The former richest man in Shanxi lost10 billion, and the inventory ruined the rich second generation of their parents' foundation.

On February 5th, 65438, it was reported that Li Zhaohui, the former chairman of Haixin Iron and Steel, the richest man in Shanxi, was legally restricted from leaving the country because he failed to fulfill his obligations stipulated in legal documents. It is inevitable that the former richest man who once married a star in a high profile will eventually be ruined and fall into this field.

Many "rich second generation" are accepting family businesses, some of which are carried forward, while others have lost their ancestral businesses and are everywhere. Next, let's take stock of the "rich second generation" who ruined their ancestral business and reveal how they ruined their ancestral business.

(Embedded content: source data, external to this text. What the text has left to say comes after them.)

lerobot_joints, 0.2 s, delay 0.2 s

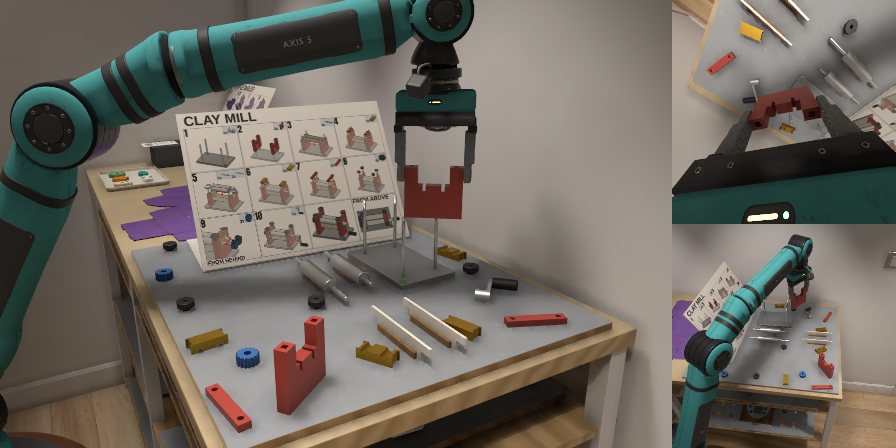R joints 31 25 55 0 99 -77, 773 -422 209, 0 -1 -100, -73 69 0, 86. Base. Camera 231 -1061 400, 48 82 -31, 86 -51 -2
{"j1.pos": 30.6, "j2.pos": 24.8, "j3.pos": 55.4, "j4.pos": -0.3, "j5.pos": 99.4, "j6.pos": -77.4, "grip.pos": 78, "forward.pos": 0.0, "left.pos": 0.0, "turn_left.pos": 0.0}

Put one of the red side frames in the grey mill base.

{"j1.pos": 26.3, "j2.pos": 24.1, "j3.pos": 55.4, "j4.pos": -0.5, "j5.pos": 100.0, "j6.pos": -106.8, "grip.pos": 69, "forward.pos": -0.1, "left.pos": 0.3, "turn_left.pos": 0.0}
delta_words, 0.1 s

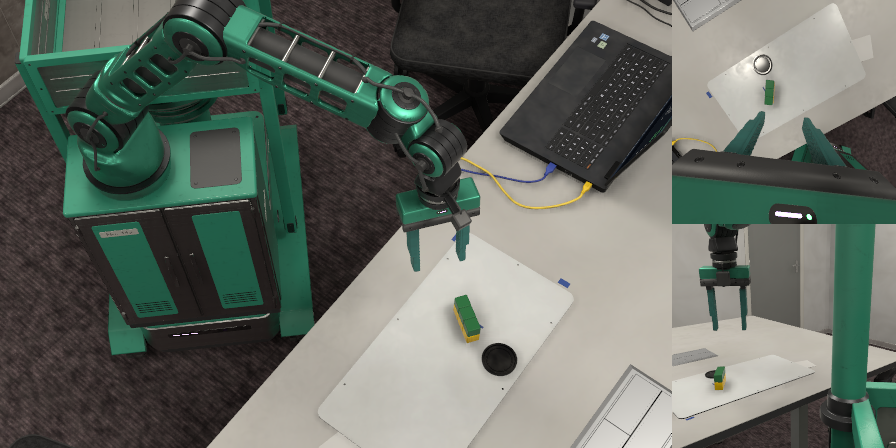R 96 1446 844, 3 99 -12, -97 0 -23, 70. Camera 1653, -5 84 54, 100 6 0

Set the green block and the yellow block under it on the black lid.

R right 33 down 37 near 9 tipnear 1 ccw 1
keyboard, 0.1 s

1, iron and steel enterprise Haixin Group-Li Zhaohui

Haixin Group, the second largest private steel enterprise in China, is facing bankruptcy. Li Zhaohui, only 22 years old, took over Haixin Group. In the first year, Haixin Group achieved a total output value of 7 billion yuan and realized profits and taxes of 654.38+0.2 billion yuan. At its peak, the assets were tens of billions. However, the former richest man chose to stay away from the main steel industry and was keen on investment. He withdrew too much money from the steel mill, and most of his investments failed. In addition, he divorced actress Che Xiao, and the alimony was as high as 300 million yuan.

2. Qionglai Lin Qiong Group-Wang Xiaohong

In 2004, Wang Xiaohong took over the banner of Qionglai Lin Qiong Group from his father. At that time, the assets were more than 200 million, and there were 10 million cash on the books. Finally, due to investment failure, the book deficit has reached more than 70 million. The investments involved are real estate, minerals, catering, hotels, education and other industries, but these investments have basically reached Shui Piao.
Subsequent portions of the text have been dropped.